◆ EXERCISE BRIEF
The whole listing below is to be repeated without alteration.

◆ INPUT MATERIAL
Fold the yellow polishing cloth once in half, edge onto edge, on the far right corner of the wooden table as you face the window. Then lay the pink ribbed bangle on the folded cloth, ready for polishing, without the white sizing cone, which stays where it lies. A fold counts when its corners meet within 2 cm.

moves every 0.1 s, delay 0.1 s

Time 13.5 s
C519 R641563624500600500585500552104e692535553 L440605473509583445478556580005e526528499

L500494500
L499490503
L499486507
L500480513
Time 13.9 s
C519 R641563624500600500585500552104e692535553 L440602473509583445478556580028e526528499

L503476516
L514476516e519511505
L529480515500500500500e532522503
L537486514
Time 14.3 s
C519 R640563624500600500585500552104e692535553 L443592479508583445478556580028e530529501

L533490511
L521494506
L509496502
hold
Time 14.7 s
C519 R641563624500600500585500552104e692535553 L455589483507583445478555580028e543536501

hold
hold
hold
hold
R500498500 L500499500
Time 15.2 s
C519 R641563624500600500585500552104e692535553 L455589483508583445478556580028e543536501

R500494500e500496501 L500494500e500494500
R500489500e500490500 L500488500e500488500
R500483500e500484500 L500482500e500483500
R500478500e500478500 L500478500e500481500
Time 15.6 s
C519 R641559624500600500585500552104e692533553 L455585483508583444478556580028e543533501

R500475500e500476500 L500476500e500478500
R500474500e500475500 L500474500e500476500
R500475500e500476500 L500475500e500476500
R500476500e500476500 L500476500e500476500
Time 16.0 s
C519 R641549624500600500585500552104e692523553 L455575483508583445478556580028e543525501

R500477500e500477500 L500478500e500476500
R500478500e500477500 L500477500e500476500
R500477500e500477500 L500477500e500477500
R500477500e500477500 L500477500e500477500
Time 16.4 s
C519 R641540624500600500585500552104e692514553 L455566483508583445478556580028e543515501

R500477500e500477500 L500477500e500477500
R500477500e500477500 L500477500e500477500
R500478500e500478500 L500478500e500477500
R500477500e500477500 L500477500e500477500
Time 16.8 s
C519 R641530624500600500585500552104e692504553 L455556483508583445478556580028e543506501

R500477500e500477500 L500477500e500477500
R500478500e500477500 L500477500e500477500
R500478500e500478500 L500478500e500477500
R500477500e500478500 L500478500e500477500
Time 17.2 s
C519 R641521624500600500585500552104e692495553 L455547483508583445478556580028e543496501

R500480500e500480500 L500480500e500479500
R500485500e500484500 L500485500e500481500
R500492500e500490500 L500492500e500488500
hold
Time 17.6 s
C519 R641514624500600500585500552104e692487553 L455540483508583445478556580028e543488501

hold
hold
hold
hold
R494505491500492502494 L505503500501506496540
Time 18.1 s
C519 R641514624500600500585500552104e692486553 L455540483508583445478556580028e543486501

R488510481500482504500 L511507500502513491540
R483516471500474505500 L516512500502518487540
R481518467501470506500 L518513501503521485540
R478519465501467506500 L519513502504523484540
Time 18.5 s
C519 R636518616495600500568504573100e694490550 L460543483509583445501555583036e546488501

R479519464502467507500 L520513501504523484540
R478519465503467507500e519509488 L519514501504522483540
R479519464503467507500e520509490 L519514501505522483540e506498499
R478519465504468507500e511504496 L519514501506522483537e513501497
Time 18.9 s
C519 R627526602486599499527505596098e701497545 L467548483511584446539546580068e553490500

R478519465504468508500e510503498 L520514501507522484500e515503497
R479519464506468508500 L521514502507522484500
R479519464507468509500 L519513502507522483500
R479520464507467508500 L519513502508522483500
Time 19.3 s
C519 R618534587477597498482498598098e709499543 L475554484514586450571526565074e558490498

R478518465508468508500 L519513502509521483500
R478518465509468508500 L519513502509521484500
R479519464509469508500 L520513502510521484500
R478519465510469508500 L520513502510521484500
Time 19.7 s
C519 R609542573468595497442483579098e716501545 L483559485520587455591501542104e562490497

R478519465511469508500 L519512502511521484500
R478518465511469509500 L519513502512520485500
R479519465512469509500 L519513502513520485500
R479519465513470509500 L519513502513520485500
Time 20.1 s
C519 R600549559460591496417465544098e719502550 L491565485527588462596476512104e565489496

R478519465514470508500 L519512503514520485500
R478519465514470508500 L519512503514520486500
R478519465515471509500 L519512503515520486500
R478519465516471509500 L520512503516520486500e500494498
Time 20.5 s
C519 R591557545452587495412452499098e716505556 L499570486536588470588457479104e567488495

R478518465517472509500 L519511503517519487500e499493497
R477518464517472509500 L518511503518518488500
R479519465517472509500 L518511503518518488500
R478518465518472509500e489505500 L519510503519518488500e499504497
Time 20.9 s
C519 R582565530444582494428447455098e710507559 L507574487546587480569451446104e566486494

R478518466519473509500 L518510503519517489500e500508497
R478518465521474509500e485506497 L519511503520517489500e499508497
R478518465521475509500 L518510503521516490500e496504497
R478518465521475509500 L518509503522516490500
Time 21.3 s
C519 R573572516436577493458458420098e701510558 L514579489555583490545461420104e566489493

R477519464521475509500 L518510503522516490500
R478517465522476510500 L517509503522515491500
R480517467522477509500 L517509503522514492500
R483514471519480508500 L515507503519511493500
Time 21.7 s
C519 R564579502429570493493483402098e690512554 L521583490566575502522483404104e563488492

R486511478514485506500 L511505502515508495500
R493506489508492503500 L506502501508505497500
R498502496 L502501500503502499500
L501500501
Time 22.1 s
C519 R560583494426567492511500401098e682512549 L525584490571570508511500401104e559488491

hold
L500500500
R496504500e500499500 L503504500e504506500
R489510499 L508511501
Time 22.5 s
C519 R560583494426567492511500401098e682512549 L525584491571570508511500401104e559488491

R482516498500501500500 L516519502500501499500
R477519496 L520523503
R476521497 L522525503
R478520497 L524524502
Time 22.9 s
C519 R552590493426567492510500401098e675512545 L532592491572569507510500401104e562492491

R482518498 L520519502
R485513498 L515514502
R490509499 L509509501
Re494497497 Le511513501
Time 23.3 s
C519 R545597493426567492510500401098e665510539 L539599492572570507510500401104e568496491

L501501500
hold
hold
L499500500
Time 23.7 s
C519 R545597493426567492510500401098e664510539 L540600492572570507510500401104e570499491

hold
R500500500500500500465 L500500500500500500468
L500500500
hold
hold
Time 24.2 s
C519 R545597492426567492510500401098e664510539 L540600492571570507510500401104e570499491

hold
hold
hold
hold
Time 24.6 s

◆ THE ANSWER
Fold the yellow polishing cloth once in half, edge onto edge, on the far right corner of the wooden table as you face the window. Then lay the pink ribbed bangle on the folded cloth, ready for polishing, without the white sizing cone, which stays where it lies. A fold counts when its corners meet within 2 cm.

moves every 0.1 s, delay 0.1 s

Time 13.5 s
C519 R641563624500600500585500552104e692535553 L440605473509583445478556580005e526528499

L500494500
L499490503
L499486507
L500480513
Time 13.9 s
C519 R641563624500600500585500552104e692535553 L440602473509583445478556580028e526528499

L503476516
L514476516e519511505
L529480515500500500500e532522503
L537486514
Time 14.3 s
C519 R640563624500600500585500552104e692535553 L443592479508583445478556580028e530529501

L533490511
L521494506
L509496502
hold
Time 14.7 s
C519 R641563624500600500585500552104e692535553 L455589483507583445478555580028e543536501

hold
hold
hold
hold
R500498500 L500499500
Time 15.2 s
C519 R641563624500600500585500552104e692535553 L455589483508583445478556580028e543536501

R500494500e500496501 L500494500e500494500
R500489500e500490500 L500488500e500488500
R500483500e500484500 L500482500e500483500
R500478500e500478500 L500478500e500481500
Time 15.6 s
C519 R641559624500600500585500552104e692533553 L455585483508583444478556580028e543533501

R500475500e500476500 L500476500e500478500
R500474500e500475500 L500474500e500476500
R500475500e500476500 L500475500e500476500
R500476500e500476500 L500476500e500476500
Time 16.0 s
C519 R641549624500600500585500552104e692523553 L455575483508583445478556580028e543525501

R500477500e500477500 L500478500e500476500
R500478500e500477500 L500477500e500476500
R500477500e500477500 L500477500e500477500
R500477500e500477500 L500477500e500477500
Time 16.4 s
C519 R641540624500600500585500552104e692514553 L455566483508583445478556580028e543515501

R500477500e500477500 L500477500e500477500
R500477500e500477500 L500477500e500477500
R500478500e500478500 L500478500e500477500
R500477500e500477500 L500477500e500477500
Time 16.8 s
C519 R641530624500600500585500552104e692504553 L455556483508583445478556580028e543506501

R500477500e500477500 L500477500e500477500
R500478500e500477500 L500477500e500477500
R500478500e500478500 L500478500e500477500
R500477500e500478500 L500478500e500477500
Time 17.2 s
C519 R641521624500600500585500552104e692495553 L455547483508583445478556580028e543496501

R500480500e500480500 L500480500e500479500
R500485500e500484500 L500485500e500481500
R500492500e500490500 L500492500e500488500
hold
Time 17.6 s
C519 R641514624500600500585500552104e692487553 L455540483508583445478556580028e543488501

hold
hold
hold
hold
R494505491500492502494 L505503500501506496540
Time 18.1 s
C519 R641514624500600500585500552104e692486553 L455540483508583445478556580028e543486501

R488510481500482504500 L511507500502513491540
R483516471500474505500 L516512500502518487540
R481518467501470506500 L518513501503521485540
R478519465501467506500 L519513502504523484540
Time 18.5 s
C519 R636518616495600500568504573100e694490550 L460543483509583445501555583036e546488501

R479519464502467507500 L520513501504523484540
R478519465503467507500e519509488 L519514501504522483540
R479519464503467507500e520509490 L519514501505522483540e506498499
R478519465504468507500e511504496 L519514501506522483537e513501497
Time 18.9 s
C519 R627526602486599499527505596098e701497545 L467548483511584446539546580068e553490500

R478519465504468508500e510503498 L520514501507522484500e515503497
R479519464506468508500 L521514502507522484500
R479519464507468509500 L519513502507522483500
R479520464507467508500 L519513502508522483500
Time 19.3 s
C519 R618534587477597498482498598098e709499543 L475554484514586450571526565074e558490498

R478518465508468508500 L519513502509521483500
R478518465509468508500 L519513502509521484500
R479519464509469508500 L520513502510521484500
R478519465510469508500 L520513502510521484500
Time 19.7 s
C519 R609542573468595497442483579098e716501545 L483559485520587455591501542104e562490497

R478519465511469508500 L519512502511521484500
R478518465511469509500 L519513502512520485500
R479519465512469509500 L519513502513520485500
R479519465513470509500 L519513502513520485500
Time 20.1 s
C519 R600549559460591496417465544098e719502550 L491565485527588462596476512104e565489496

R478519465514470508500 L519512503514520485500
R478519465514470508500 L519512503514520486500
R478519465515471509500 L519512503515520486500
R478519465516471509500 L520512503516520486500e500494498
Time 20.5 s
C519 R591557545452587495412452499098e716505556 L499570486536588470588457479104e567488495

R478518465517472509500 L519511503517519487500e499493497
R477518464517472509500 L518511503518518488500
R479519465517472509500 L518511503518518488500
R478518465518472509500e489505500 L519510503519518488500e499504497
Time 20.9 s
C519 R582565530444582494428447455098e710507559 L507574487546587480569451446104e566486494

R478518466519473509500 L518510503519517489500e500508497
R478518465521474509500e485506497 L519511503520517489500e499508497
R478518465521475509500 L518510503521516490500e496504497
R478518465521475509500 L518509503522516490500
Time 21.3 s
C519 R573572516436577493458458420098e701510558 L514579489555583490545461420104e566489493

R477519464521475509500 L518510503522516490500
R478517465522476510500 L517509503522515491500
R480517467522477509500 L517509503522514492500
R483514471519480508500 L515507503519511493500
Time 21.7 s
C519 R564579502429570493493483402098e690512554 L521583490566575502522483404104e563488492

R486511478514485506500 L511505502515508495500
R493506489508492503500 L506502501508505497500
R498502496 L502501500503502499500
L501500501
Time 22.1 s
C519 R560583494426567492511500401098e682512549 L525584490571570508511500401104e559488491

hold
L500500500
R496504500e500499500 L503504500e504506500
R489510499 L508511501
Time 22.5 s
C519 R560583494426567492511500401098e682512549 L525584491571570508511500401104e559488491

R482516498500501500500 L516519502500501499500
R477519496 L520523503
R476521497 L522525503
R478520497 L524524502
Time 22.9 s
C519 R552590493426567492510500401098e675512545 L532592491572569507510500401104e562492491

R482518498 L520519502
R485513498 L515514502
R490509499 L509509501
Re494497497 Le511513501
Time 23.3 s
C519 R545597493426567492510500401098e665510539 L539599492572570507510500401104e568496491

L501501500
hold
hold
L499500500
Time 23.7 s
C519 R545597493426567492510500401098e664510539 L540600492572570507510500401104e570499491

hold
R500500500500500500465 L500500500500500500468
L500500500
hold
hold
Time 24.2 s
C519 R545597492426567492510500401098e664510539 L540600492571570507510500401104e570499491

hold
hold
hold
hold
Time 24.6 s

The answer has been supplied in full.